Option 1: Faecal Occult Blood Test every 1-2 years (FOBT stool test) +/- one lifetime colonoscopy at 60-65 years old

  • Conveniently done at home, this non-invasive, inexpensive test, detects “invisible” bleeding of  early stage “silent” bowel cancer or polyps
  • Bowel cancer or polyps may bleed silently for several years. The only way to find this silent bleeding is with a FOBT stool test.
  • On a 15 year program, it decreases your chance of dying from bowel cancer 1% per year if you check a FOBT every 2 years and 2% per year if done annually. Namely, it is proven to  decrease bowel cancer death by 15%  if repeated every 2 years or 30%  if repeated annually over 15 years respectively.
  • 1 or 2 negative FOBTs is not an “all clear”. Negative test may still have a cancer or polyps. You must stay in the program for over 10 -15 years to be worthwhile
  • positive FOBT = bowel cancer only 3-5%. All positive FOBTs need  colonoscopy to investigate cause.

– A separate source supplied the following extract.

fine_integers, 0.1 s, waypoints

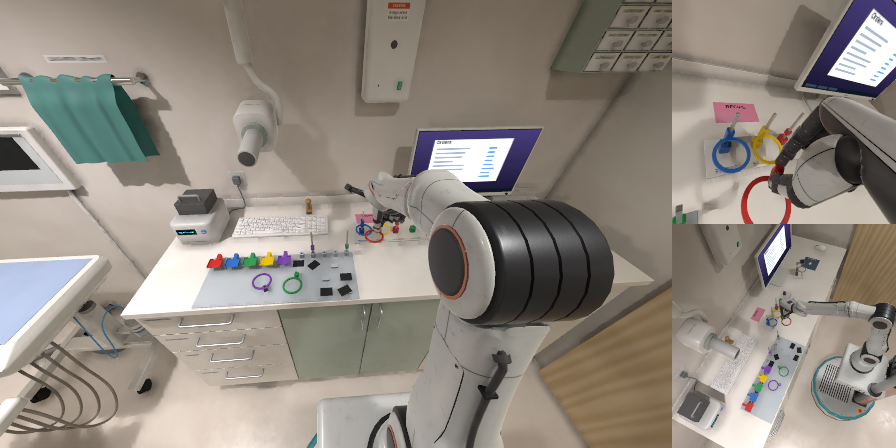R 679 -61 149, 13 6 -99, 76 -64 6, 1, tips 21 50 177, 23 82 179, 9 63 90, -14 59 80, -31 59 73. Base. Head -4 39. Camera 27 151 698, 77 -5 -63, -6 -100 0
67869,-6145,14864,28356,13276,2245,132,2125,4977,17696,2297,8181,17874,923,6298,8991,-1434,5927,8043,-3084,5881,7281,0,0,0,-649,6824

 Option 2: Colonoscopy every 10 years (starting age: 40 if family history, 50 men, 55 women)

  • most accurate, well tolerated and probably the most effective
  • proven decrease bowel cancer death by at least 50%
  • needs bowel preparation, 2-4 hours in day hospital, sedation
  • most costly, and medicare does not covered this option.
  • 1 in 500 may have a serious complication
  • negative test does not exclude polyps or cancer in 100%.

 Option 3: Flexible sigmoidoscopy every 5 years plus FOBT

  • This is a common choice in the UK.
  • accurate, avoid large volume bowel preparation, no sedation
  • only examines left side of bowel where most bowel cancer is found and to decrease risk of missing right-sided lesions do FOBT
  • 1 in 15000 may have a serious complication

Option 4: CT- colonography every 5 years

  • accurate and easy to perform provided reporting doctor is experienced
  • may miss small polyps, needs bowel prep, may be uncomfortable
  • radiation dose = 350 Xrays
  • need colonoscopy for polyps
  • often find irrelevant lesions which bring further worry and require followup testing and scans for month/years

Is bowel screening for me?

  • If you are 50 years or over, bowel cancer screening may save your life. Even if 40 years old there can be benefits.
  • Australians are being invited to take part in the Government funded National Bowel Cancer screening program using the “FOBT every 2 years” option.
  • Over 70% of Australians have probably had some form of bowel cancer screening
  • About 70% (even when offered FOBT screening) do not take it up. This may be partly why we have not seen a significant decrease in bowel cancer deaths in Australia since the 1960s.
  • Many people who come to a specialist favour colonoscopy every 10 years (or every 5 years if there is a moderate family history). There are also many who choose the less invasive, convenient FOBT stool test at home every year (or two).
  • Screening for bowel cancer, when you feel well, have no symptoms and have no family member with bowel cancer, is a preventative health decision.
  • Other examples include: asking a doctor for a‘flu shot or to check your blood pressure or sugar level for diabetes, or an annual skin check for skin cancers, or for women, a mammogram for breast cancer or pap smears for cervical cancer or, for men a prostate examination
  • Talk your decision over with your doctor. Encourage the people close to you over 50 to do the same. Each option has a set of benefits and risks. None is 100% accurate. Any form of bowel cancer screening may save your life or a loved one and is better than waiting until it is too late.

"Are you over 50?

                                             ... then you are at significant risk for bowel cancer.

As Australians we are number 3 in the world rankings after Slovenia and New Zealand"

"Deaths from bowel cancer have not fallen much since the 1960s.

Don’t die from embarrassment. Screening saves lives.”